她嘴角一直带着的笑意敛了些,到后来消失不见。窗外的环境告诉她马上就到桐湖一中了,那种不安、慌张的情绪重新出现,程月明知道,她是在为即将到来的分别而难过。
她突然想和男人再多说几句话,于是不太熟练地找起了话头。只是她害怕自己说多了惹男人厌烦,于是说了几句又结束了话题。然后她中规中矩地坐在那里,脸上落寞的表情让人心疼。
“我并不是同情心泛滥的人,只有今天见到你才难得心软。”
男人突然开口,程月明愣愣地没有回答。半晌,她才小心翼翼地回答:“嗯嗯。”
他又笑起来说:“不是说如果今天遇见的是其他人我就不救了,只是……”他皱了皱眉,似乎在想着什么措辞,只是思索未果,于是摇摇头又说:“算了。”
其实他想说的重点是心软,可是他突然想起来,他们只不过是萍水相逢的过客,说那么多干什么,于是就此结束。
然而这对于程月明是无妨的,方才的那一句话足以让她的心悸动。
可是再长的路也会有尽头。
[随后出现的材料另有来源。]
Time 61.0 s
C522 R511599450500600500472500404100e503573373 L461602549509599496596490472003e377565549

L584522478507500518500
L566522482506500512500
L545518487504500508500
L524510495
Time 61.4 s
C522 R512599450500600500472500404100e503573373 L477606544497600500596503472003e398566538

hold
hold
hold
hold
很快他们就到了桐湖一中校门口。大门外大爷搬着个小板凳坐着,校园内一个巨大的银杏树飘着落叶。
要分别了呢。程月明收起心里的失落,弯起嘴角向男人笑了笑:“再见啦,希望……下次真的能再见。”
说完她鼻子一酸,不舍的情绪快要把她淹没。男人却很自然,依旧笑的温和,“再见。”
大爷拿起笔放在男人拿来的箱子上,看见程月明不肯挪步,于是扯着嗓子喊:“姑娘!快上课了,赶紧回教室吧。”
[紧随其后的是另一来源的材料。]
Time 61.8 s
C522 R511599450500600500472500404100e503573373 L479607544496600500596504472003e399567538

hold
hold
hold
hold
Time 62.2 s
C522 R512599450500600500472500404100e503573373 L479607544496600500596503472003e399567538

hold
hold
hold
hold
程月明耳朵红红的,她想起来自己还没有问他他的名字,后悔地几乎有了想哭的冲动,于是委屈地看向男人,却还是开不了口。
男人垂着眼帘对大爷说了一个班级和名字,发现程月明还没走,于是向前几步向她走来。
程月明看着他慢慢走近自己,每一步都精确地踩在自己心跳的节拍上。她的眼睛一眨不眨,连呼吸声都放低到微不可闻。
银杏树叶不知何时落到了她的头上,男人走到身旁帮她拿去,“怎么还没走啊?”
“不想进教室,想在外面多呆一会儿。”也想多看你几眼。
男人若有所思地点了点头,他的确信了,想他高中的时候,也是对在外面的时间分秒必争的。
早晨容易起风。这时一阵很小的风吹过男人的脸庞,绕着程月明的发梢。长长的发丝曲了个弯儿,被风撺掇着去吻程月明的脸颊。
“你头发乱了。”男人哼笑着说。
“嗯。”
他笑的随意,程月明却听得心尖都在颤。她低着头应了声,再抬起眼时看见男人伸出了手。
他伸开手掌,掌心中安静地躺着一个黑色的皮筋,上面没有过多装饰,只点缀着一只黄色的小月牙。他将小月牙放在程月明的手心里,温柔地笑起来,眼睛和月牙一样弯。
“前天买糖送的,别嫌弃。”
程月明移开眼,手里的小月牙握得紧紧的,心口酸酸涨涨的,她有些受不住。
她强忍着自己的情绪,告诉自己要释怀,“再见。”
“再见。”
程月明向教学楼的方向走去,她背对着那个令她怦然心动的男人,一声声的心跳和树上的落叶一样落在地上。
走了不远,她还是忍不住回过头,于是就看见他。
他仍然站在原处看着她的背影,脸上依旧是那般散漫而随意的笑。看见她回头还向她挥了挥手。
程月明的心跳就在那一刻漏了半拍。
她继续慌神无措地向前走着,心脏却早早落在了大门前。
他说,你头发乱了。
可是只有程月明知道,乱的不只是她的头发,还有她的心。这件事被她藏在心底,连风都不知道。